Is this an option for us? Aren't we a little behind the performance curve on FFT after we lost FFTW?
It's definitely attractive. Some potential issues that might need dealing with, based on a quick skim:
- seems to have a hard requirement for a processor supporting SSE, AVX, or NEON. No fallback for old CPUs or other architectures. (I'm not even sure whether it has x86-32 support.)
- no runtime CPU detection, e.g. SSE vs AVX appears to be a compile time decision
- not sure if it can handle non-power-of-two problems at all, or at all efficiently. (FFTPACK isn't great here either but major regressions would be bad.)
- not sure if it supports all the modes we care about (e.g. rfft)

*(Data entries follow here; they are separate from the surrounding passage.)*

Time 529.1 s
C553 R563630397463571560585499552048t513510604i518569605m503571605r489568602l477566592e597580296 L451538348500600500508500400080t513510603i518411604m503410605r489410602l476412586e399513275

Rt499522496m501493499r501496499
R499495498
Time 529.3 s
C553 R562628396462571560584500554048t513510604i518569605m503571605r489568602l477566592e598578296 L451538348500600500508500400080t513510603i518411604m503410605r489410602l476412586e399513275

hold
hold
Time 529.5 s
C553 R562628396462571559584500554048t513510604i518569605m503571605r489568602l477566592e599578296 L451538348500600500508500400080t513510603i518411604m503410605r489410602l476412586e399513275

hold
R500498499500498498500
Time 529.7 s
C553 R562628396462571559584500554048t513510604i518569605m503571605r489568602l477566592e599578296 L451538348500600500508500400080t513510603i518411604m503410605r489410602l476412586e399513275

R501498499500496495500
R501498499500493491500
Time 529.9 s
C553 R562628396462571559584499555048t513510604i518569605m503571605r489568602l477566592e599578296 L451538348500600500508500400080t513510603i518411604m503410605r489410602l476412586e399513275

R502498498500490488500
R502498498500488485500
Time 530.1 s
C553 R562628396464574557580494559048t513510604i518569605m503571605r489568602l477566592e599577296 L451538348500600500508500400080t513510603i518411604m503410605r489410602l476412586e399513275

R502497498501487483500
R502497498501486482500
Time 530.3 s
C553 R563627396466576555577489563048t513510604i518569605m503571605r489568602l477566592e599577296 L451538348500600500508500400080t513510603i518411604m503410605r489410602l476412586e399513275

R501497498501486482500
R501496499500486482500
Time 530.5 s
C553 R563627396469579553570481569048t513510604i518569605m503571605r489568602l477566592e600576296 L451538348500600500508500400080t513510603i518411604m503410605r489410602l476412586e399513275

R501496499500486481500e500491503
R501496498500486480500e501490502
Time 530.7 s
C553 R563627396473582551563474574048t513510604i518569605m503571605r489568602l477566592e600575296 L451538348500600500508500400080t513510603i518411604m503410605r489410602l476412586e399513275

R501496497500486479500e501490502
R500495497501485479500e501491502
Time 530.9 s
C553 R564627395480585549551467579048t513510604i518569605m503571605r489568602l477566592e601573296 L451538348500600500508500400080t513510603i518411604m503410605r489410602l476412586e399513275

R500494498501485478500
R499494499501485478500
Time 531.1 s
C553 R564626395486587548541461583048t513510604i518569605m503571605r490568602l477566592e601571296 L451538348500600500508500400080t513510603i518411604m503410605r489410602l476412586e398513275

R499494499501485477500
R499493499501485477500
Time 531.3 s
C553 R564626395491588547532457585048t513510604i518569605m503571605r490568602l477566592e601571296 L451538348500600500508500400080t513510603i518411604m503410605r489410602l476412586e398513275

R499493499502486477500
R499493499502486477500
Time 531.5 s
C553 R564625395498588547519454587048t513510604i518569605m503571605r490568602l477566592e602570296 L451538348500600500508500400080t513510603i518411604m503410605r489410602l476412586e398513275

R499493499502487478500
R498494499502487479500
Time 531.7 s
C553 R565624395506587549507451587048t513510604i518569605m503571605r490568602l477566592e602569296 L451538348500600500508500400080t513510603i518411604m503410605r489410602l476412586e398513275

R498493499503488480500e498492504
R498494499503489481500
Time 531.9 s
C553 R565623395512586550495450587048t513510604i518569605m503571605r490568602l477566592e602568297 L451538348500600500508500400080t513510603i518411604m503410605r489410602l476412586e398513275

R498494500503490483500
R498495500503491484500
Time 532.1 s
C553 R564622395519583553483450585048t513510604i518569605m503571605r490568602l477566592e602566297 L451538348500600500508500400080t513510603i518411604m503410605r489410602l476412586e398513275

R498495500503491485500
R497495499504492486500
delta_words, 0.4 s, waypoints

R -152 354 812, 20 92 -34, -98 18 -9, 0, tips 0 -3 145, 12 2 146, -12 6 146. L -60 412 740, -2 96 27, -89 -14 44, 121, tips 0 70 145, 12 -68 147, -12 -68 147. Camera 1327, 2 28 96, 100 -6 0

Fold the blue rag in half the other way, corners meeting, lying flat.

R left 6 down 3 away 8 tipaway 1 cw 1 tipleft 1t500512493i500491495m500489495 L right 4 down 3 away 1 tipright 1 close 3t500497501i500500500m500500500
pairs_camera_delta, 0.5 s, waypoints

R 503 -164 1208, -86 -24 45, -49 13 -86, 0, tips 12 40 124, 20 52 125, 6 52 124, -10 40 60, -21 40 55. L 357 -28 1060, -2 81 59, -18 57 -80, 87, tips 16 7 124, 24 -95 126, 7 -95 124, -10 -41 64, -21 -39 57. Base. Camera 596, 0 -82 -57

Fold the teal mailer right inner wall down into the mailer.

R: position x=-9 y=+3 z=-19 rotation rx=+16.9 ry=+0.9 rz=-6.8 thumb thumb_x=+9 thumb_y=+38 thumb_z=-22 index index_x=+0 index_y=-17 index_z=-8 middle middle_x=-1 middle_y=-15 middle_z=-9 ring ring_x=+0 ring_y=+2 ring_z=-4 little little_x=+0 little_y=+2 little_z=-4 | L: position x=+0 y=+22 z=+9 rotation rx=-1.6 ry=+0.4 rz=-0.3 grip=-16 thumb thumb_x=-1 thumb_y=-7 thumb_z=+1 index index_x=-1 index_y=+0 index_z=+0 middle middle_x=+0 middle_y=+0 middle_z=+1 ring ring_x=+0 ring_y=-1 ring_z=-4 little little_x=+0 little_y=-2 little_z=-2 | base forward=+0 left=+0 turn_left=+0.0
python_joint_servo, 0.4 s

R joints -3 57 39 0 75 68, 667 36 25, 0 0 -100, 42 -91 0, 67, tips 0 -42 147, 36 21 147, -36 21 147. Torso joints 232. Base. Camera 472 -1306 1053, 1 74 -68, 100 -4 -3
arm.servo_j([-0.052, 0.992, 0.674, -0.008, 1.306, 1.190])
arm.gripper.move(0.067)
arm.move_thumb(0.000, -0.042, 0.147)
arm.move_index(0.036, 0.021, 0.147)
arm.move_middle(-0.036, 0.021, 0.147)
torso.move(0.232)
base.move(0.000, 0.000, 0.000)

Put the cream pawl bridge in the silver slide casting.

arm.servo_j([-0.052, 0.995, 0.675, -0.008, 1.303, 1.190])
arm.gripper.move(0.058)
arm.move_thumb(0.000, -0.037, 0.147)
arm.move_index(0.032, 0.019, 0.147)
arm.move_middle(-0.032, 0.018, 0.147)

This stuff is all probably solveable though, so if someone has a hankering to make numpy (or scipy) fft dramatically faster then you should get in touch with the author and see what they think.
-n
I recently became aware of another C-library for doing FFTs (and other things):
https://github.com/arrayfire/arrayfire
They claim to have comparable FFT performance to MKL when run on a CPU (they also support running on the GPU but that is probably outside the scope of numpy or scipy). It used to be proprietary but now it is under a BSD-3-Clause license. It seems it supports non-power-of-2 FFT operations as well (although those are slower). I don't know much beyond that, but it is probably worth looking in
AFAICT the cpu backend is a FFTW wrapper. Eric